La recensione di Exit West, l'ultimo libro di Mohsin Hamid che racconta la storia di due ragazzi alla ricerca di un futuro da scrivere

Marco PontonibyMarco Pontoni
Exit West: una storia d’amore, migrazioni e porte magiche

L'autore di Exit West, Mohsin Hamid (Foto dal suo profilo ufficiale Facebook)

Time: 6 mins read
La copertina del libro Exit West, scritto da Mohsin Hamid

“I romanzi gli piacevano perché trattavano dell’incommensurabile, delle cose che non si potevano esprimere in altro modo”, fa dire Richard Ford al protagonista di un suo racconto. Ed è proprio così, che si tratti di una storia d’amore oppure di migranti e migrazioni, in particolare per tutti quegli aspetti che non possono essere ridotti a semplici statistiche, atti con valore legale, decisioni politiche che hanno come fine l’accoglienza oppure il respingimento. Exit West, il nuovo romanzo di Mohsin Hamid, ci mostra ancora una volta, se mai ce ne fosse il bisogno, che il romanzo è in grado di arrivare laddove spesso non arriva neanche il miglior giornalismo di reportage, in quelle zone di confine (guarda caso!) dove niente è completamente nero o bianco, ammesso o vietato. Insomma, là dove c’è, il più delle volte, la vita vera.

Come avrete capito questo libro parla di rifugiati, ovvero del tema che ha dominato l’estate politica italiana, ma che ritorna continuamente anche nella retorica (se non nelle decisioni) del presidente americano Donald Trump. I protagonisti assoluti sono due ragazzi, Nadia e Saeed, che vivono in un paese molto facilmente identificabile come la Siria. Fin dall’inizio, le cose non sono esattamente come sembrano. Nadia veste sempre di nero, dalla testa ai piedi, ma in realtà non è una musulmana osservante, è la più ribelle dei due, tant’è che abita da sola, e questa scelta gli è costata l’ostracismo della famiglia.

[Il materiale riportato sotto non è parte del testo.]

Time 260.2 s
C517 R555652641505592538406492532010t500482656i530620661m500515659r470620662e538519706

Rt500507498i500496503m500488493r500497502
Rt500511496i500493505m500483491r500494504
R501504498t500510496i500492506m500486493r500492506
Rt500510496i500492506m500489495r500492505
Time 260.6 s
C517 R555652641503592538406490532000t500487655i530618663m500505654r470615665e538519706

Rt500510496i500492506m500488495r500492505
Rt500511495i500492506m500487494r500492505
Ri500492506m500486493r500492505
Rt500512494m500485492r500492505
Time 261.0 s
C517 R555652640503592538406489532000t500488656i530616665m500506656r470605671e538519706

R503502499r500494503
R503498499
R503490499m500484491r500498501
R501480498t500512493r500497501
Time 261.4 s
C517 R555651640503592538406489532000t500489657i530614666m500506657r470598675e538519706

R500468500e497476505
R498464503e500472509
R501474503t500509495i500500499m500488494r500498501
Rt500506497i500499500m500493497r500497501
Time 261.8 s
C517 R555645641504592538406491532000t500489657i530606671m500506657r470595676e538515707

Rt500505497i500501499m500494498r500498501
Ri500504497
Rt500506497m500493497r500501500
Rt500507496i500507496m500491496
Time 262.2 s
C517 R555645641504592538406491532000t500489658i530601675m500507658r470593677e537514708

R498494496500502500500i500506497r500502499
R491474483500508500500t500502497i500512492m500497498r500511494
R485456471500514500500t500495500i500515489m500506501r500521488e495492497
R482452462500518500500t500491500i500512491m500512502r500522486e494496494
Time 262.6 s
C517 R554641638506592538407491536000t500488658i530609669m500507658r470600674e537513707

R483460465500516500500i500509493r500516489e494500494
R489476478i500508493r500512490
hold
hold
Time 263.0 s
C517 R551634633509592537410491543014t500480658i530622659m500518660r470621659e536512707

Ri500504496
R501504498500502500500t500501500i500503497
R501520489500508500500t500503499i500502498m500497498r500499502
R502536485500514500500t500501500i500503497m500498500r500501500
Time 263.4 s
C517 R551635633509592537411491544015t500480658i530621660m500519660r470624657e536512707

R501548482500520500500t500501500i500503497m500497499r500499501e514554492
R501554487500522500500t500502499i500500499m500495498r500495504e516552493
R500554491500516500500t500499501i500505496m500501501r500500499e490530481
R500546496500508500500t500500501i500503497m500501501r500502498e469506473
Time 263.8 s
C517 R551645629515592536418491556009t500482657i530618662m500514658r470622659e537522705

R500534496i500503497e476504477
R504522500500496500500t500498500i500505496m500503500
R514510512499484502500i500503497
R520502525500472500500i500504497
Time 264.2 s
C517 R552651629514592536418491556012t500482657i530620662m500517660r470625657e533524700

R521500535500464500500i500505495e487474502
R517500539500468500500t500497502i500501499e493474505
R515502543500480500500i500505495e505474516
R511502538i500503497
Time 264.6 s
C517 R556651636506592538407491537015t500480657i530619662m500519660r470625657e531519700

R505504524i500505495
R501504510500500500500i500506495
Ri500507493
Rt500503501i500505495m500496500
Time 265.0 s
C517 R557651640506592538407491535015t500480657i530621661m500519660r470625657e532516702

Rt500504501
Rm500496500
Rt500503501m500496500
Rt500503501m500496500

Saeed vive con i genitori e ha più fede, anche se ammette di non osservare con regolarità l’obbligo della preghiera. Nadia ha già fatto sesso con un musicista, nel suo monolocale ascolta dischi che presto gli integralisti metteranno al bando e non  pone limiti alla sua navigazione in rete. Saeed passa il tempo a scrutare le stelle con un telescopio che la sua famiglia si trasmette di generazione in generazione, e si concede internet solo per un’ora al giorno. Nadia ordina on line i funghetti allucinogeni per una serata speciale con Saeed. Saeed nel corso dell’esperienza psichedelica si sente traboccare d’amore, di un desiderio di pace “che avrebbe dovuto venire per tutti loro, per ogni persona, per ogni cosa, perché siamo tutti così vulnerabili, così belli (…)”.

Nadia e Saeed sono dunque due ragazzi normali, che vivono in un paese normale. Dove si studia, si lavora, si gira in scooter, e a volte si devono fare scelte un poco difficili come vestire con una lunga tunica nera per evitare di essere continuamente importunate, o un poco coraggiose come contrapporsi ai desideri dei propri genitori, se questo è indispensabile al fine di raggiungere una più profonda conoscenza di sé. Di anormale c’è solo che quel paese sta per essere travolto da una guerra civile.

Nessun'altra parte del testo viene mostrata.